Man Without Qualities


Friday, June 09, 2006


Dead Again II: Tecer Camino Extraño

Here is a paper purporting to describe a "third way" in the net neutrality debate. I don't agree with the approach of this paper, or even that the approach it sketches is actually a "third way" at all. But the approach of this paper is vastly more sophisticated than the Lessig approach - and the paper points that out as politely as possible. And at least the incentive and market power economics set out in this paper are not cartoons. The "Third Way" is sketched this way:


In short, we propose a three-part, "third-way" solution:

• Congress should require broadband providers to state their broadband access and usage policies in clear terms. ... The FCC should monitor such behavior and take action against those firms that fail to comply with them. In addition, any firm selling "broadband Internet access" must make available a basic and growing level of open, unmanaged Internet access. Firms that do not meet this FCC-defined requirement would be prohibited from calling any of their services "broadband."
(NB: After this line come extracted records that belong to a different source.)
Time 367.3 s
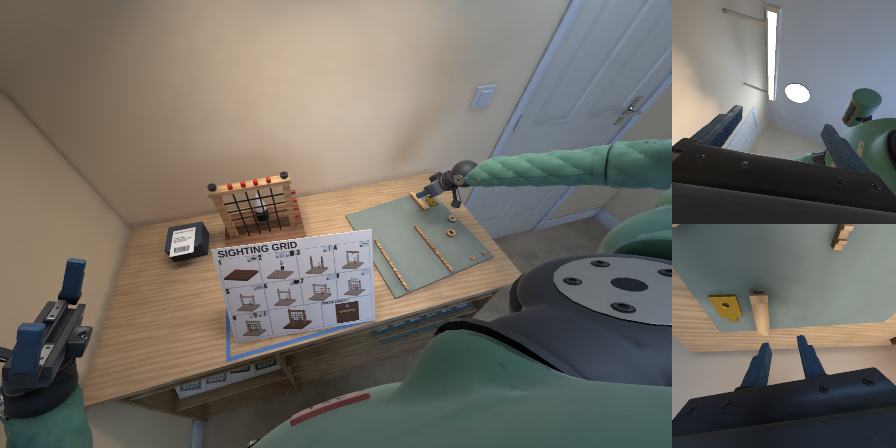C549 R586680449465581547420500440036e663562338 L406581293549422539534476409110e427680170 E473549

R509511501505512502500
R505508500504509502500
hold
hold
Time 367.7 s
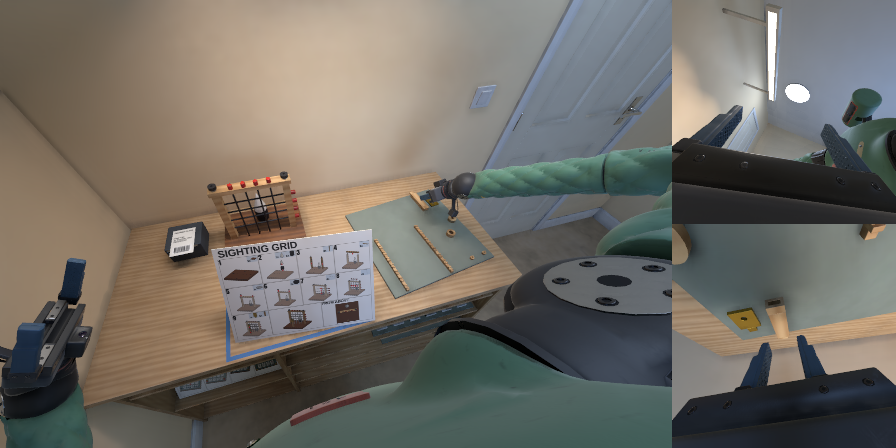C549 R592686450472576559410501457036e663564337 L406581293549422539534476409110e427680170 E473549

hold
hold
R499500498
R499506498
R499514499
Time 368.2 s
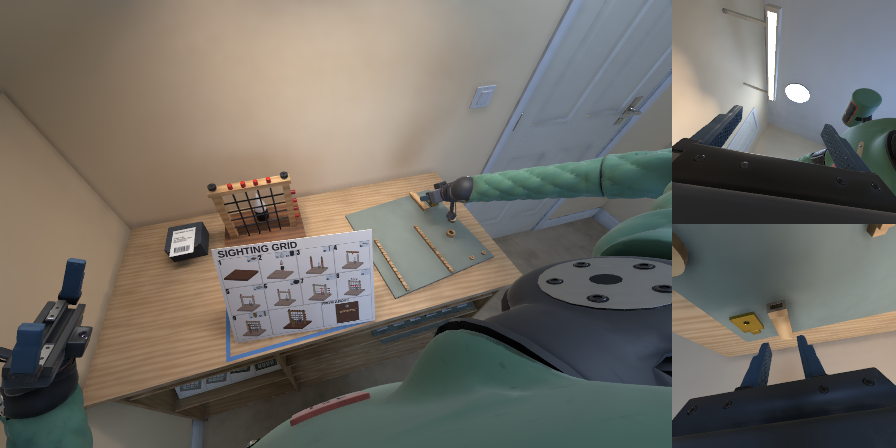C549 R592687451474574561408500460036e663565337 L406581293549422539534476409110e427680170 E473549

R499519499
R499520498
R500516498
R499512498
• In order to ensure that broadband providers do not abuse their market power, Congress should charge the FCC with the responsibility of overseeing the use of discriminatory access arrangements to make sure that any such arrangements do not harm competition (and consumers). ...
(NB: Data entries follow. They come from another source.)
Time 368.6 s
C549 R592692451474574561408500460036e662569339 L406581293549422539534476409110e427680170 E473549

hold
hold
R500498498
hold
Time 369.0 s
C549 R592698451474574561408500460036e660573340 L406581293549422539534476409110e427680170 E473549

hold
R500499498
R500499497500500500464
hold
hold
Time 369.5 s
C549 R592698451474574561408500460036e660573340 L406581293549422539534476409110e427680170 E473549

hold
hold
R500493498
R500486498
• Congress should provide financial incentives to companies investing in broadband networks (allowing first-year expensing of broadband investments and exempting broadband services from federal, state, and local taxation), but only if broadband providers provide a best-efforts, open Internet data pipe to their customers with average speeds at least as fast as the evolving FCC definition.
The "full disclosure" requirements are fairly innocuous, but also seem fairly irrelevant. The actual rates and access policies of internet providers are easily determined. So the extra FCC involvement seems to add little. The focus on "broadband" as a kind of magic word borders on the childish.

That some internet providers hold market power does create its own issues. Those issues are the exact same issues raised all the time in antitrust law. There is no clear reason why supplemental antitrust laws need to be created here, especially since the economic dynamics of the internet are at the moment so protean and ill-understood.

Finally, the whole "special incentive" aspect of this proposal seems downright perverse. Congress and the FCC are not better able to determine the needs of the internet, and the economy's needs for internet services (broadband or otherwise), than is the market. This is a huge step backwards - and anything but a "Third Way."

But perhaps the most disturbing aspect of this "Third Way" is the complete absence of any considerations pertaining to the regulatory capture issues that would be raised by the scheme itself. It's all very nice to say that the FCC (or any agency) will do this or that nice thing to the people and firms it regulates. But history shows that's not how things often work out in practice. Just what are the likely regulatory (and lobbying!) incentives that might be created by a scheme that couples big federal financial give-aways with lots of authority by a (captured) FCC to exclude competitors in the market it was supposed to facilitate? One shudders to imagine. But one shutters more to realize that the authors of this "Third Way" haven't even bothered to try to imagine - or at least to write about it here. Has the history of FCC protected competition been better than the competitive history of the unregulated internet? I don't think so.

UPDATE: IP Central points out Tom Hazlett's article The Wireless Craze, the Unlimited Bandwidth Myth, the Spectrum Auction Faux Pas, and the Punchline to Ronald Coase's "Bigt Joke" (2001), which details the dreary history of the FCC's success in supressing new technologies (pp. 405-451).